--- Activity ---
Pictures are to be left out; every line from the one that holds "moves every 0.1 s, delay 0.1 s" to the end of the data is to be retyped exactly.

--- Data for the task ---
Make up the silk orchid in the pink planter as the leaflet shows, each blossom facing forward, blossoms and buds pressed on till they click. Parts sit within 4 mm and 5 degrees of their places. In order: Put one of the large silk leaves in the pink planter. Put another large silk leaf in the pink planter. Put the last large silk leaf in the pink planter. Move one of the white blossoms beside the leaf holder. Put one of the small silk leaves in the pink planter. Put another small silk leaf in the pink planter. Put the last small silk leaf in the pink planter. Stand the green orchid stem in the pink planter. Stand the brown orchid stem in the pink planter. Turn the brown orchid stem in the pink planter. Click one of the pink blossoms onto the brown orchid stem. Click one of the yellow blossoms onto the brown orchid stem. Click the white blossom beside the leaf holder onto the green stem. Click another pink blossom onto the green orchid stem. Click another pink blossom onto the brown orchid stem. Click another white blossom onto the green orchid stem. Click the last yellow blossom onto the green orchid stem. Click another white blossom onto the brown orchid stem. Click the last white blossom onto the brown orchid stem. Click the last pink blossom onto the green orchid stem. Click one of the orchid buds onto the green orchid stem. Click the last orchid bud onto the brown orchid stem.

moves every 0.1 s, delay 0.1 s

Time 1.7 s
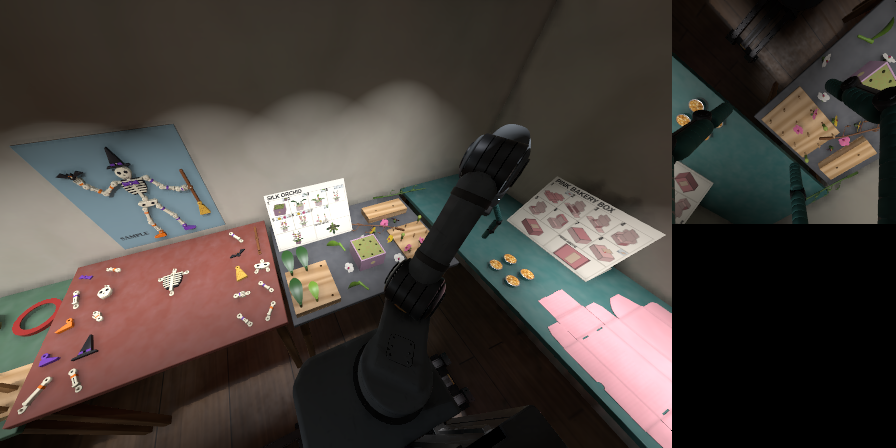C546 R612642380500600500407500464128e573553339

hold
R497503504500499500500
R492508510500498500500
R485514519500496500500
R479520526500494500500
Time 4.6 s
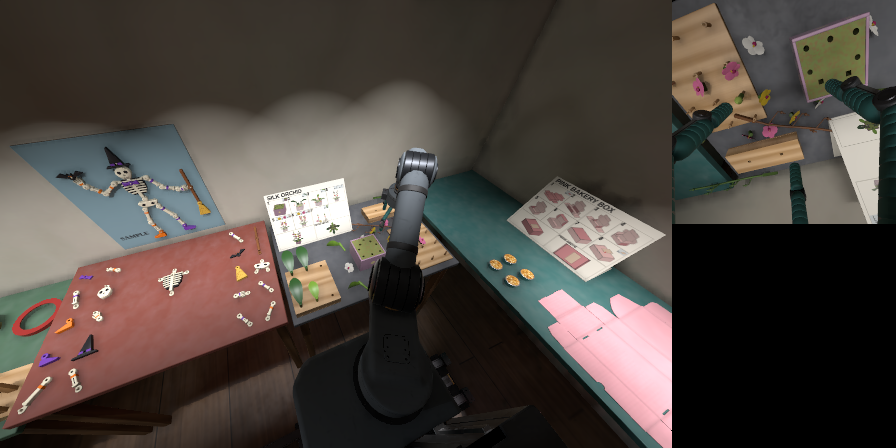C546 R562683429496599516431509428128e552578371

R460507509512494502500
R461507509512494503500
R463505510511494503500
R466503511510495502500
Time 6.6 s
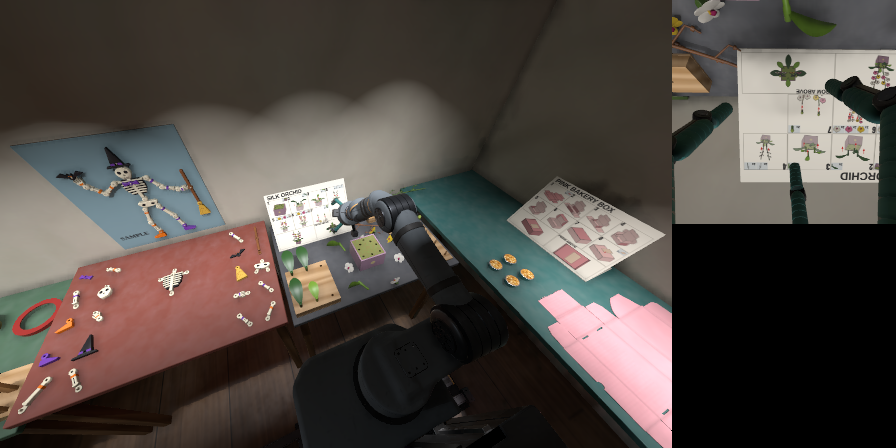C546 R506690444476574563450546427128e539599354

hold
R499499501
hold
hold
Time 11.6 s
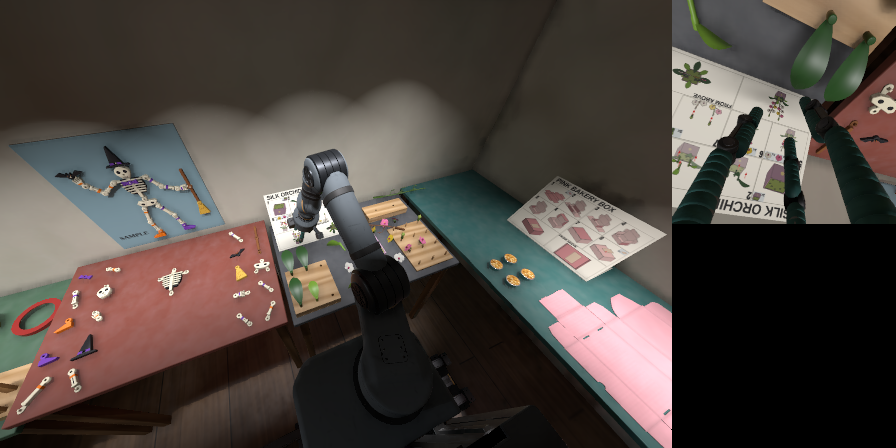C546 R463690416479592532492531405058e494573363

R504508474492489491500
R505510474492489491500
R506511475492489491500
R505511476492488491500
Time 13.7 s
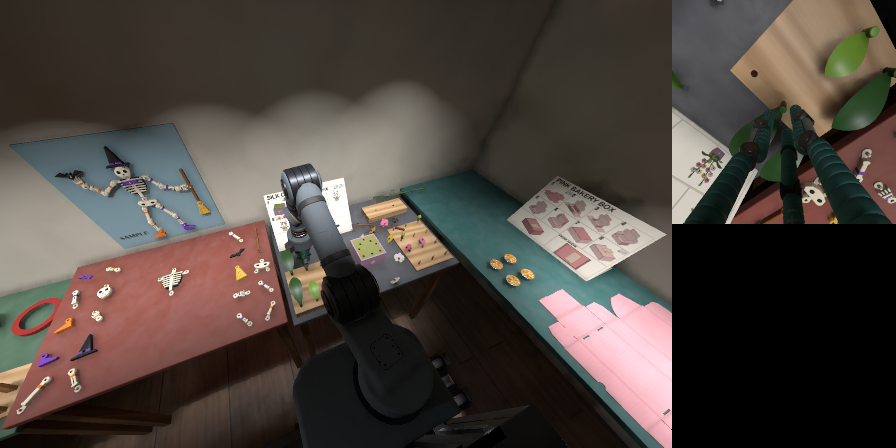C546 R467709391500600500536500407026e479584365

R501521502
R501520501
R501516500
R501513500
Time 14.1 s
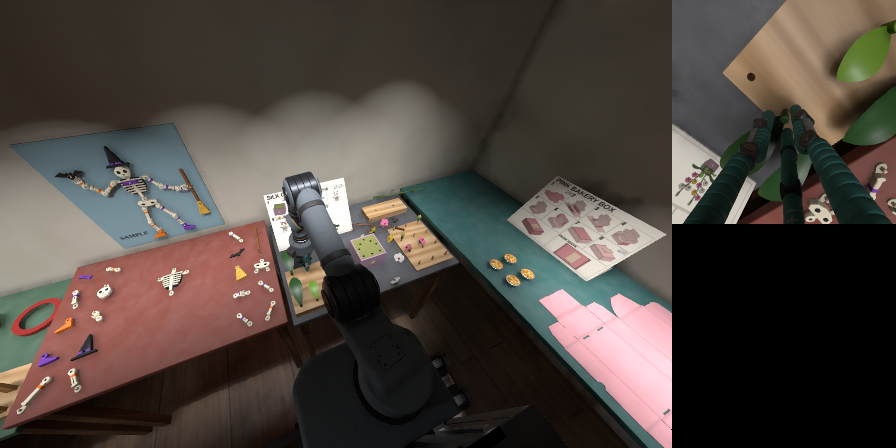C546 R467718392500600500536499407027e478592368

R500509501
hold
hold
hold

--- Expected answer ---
moves every 0.1 s, delay 0.1 s

Time 1.7 s
C546 R612642380500600500407500464128e573553339

hold
R497503504500499500500
R492508510500498500500
R485514519500496500500
R479520526500494500500
Time 4.6 s
C546 R562683429496599516431509428128e552578371

R460507509512494502500
R461507509512494503500
R463505510511494503500
R466503511510495502500
Time 6.6 s
C546 R506690444476574563450546427128e539599354

hold
R499499501
hold
hold
Time 11.6 s
C546 R463690416479592532492531405058e494573363

R504508474492489491500
R505510474492489491500
R506511475492489491500
R505511476492488491500
Time 13.7 s
C546 R467709391500600500536500407026e479584365

R501521502
R501520501
R501516500
R501513500
Time 14.1 s
C546 R467718392500600500536499407027e478592368

R500509501
hold
hold
hold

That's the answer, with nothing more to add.